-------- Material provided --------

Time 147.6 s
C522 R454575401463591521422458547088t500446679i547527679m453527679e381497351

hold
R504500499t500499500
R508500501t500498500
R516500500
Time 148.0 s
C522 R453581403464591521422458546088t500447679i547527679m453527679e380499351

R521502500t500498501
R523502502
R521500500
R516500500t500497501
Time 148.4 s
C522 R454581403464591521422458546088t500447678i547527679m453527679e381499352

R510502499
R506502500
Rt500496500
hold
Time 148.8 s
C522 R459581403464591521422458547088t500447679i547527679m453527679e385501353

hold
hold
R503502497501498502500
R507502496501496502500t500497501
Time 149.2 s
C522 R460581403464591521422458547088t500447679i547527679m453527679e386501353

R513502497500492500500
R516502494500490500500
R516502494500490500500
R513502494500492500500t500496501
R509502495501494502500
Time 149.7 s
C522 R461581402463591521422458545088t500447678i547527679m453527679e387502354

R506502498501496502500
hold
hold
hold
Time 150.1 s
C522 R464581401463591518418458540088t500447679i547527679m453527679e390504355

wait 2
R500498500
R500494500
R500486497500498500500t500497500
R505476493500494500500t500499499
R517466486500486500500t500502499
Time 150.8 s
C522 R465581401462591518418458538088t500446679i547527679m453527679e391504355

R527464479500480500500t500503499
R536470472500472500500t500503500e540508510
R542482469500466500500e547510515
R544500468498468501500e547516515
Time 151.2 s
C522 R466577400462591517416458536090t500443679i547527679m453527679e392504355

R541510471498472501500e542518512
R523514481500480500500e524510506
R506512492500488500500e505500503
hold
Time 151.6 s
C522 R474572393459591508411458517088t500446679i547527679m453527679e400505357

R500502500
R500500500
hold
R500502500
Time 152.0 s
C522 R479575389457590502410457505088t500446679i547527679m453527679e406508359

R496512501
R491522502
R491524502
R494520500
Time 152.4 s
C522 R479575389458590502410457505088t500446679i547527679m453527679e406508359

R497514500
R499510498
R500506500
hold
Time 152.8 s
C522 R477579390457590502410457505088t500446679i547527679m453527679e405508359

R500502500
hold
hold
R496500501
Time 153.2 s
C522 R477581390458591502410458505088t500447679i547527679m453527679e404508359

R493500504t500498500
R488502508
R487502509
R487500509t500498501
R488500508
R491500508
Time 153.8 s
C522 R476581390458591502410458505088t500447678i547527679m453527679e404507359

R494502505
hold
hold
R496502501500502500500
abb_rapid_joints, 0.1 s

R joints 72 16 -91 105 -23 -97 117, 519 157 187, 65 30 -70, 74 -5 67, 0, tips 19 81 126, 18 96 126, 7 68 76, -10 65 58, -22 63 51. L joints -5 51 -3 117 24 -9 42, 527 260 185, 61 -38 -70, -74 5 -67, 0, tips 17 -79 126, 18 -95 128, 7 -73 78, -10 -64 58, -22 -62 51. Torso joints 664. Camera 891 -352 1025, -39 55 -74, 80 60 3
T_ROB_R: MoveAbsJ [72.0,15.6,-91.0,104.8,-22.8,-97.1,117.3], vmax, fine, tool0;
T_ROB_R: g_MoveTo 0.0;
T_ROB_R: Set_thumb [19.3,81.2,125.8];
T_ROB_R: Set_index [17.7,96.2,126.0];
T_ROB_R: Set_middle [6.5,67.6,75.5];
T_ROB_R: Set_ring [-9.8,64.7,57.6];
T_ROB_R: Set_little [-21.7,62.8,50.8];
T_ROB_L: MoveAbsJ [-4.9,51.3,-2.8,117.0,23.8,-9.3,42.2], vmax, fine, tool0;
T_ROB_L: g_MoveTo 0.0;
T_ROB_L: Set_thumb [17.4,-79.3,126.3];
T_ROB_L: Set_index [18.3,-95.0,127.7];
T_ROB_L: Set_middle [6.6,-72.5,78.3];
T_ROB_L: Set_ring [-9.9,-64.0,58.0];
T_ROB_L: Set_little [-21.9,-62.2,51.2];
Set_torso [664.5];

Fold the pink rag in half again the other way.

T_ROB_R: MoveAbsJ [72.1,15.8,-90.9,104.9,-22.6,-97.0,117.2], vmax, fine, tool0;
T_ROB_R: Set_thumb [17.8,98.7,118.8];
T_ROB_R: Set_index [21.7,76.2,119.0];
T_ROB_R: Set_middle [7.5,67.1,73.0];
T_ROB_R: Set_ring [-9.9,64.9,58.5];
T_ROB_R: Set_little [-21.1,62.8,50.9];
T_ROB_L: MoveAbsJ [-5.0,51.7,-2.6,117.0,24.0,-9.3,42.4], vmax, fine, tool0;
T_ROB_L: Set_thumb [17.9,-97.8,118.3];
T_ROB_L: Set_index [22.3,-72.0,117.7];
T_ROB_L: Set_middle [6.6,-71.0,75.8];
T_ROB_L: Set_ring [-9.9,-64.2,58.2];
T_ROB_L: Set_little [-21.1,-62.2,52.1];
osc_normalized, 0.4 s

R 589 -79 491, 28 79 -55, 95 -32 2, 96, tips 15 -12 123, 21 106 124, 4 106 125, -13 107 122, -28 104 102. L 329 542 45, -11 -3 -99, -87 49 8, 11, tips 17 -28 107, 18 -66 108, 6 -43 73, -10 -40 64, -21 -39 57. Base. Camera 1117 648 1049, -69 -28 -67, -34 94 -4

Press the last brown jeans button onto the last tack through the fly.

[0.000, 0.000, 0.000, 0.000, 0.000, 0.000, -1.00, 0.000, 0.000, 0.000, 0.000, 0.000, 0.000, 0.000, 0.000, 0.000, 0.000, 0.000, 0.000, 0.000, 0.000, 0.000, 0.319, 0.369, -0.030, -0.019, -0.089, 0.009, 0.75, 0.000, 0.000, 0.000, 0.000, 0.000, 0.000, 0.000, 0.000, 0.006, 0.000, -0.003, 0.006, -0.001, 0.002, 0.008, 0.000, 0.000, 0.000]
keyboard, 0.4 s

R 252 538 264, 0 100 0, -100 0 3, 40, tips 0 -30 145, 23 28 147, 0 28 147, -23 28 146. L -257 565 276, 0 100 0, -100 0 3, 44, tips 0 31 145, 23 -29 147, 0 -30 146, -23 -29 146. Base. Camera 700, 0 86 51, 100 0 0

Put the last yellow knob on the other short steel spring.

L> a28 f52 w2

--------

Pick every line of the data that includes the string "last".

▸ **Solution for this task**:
Press the last brown jeans button onto the last tack through the fly.
Put the last yellow knob on the other short steel spring.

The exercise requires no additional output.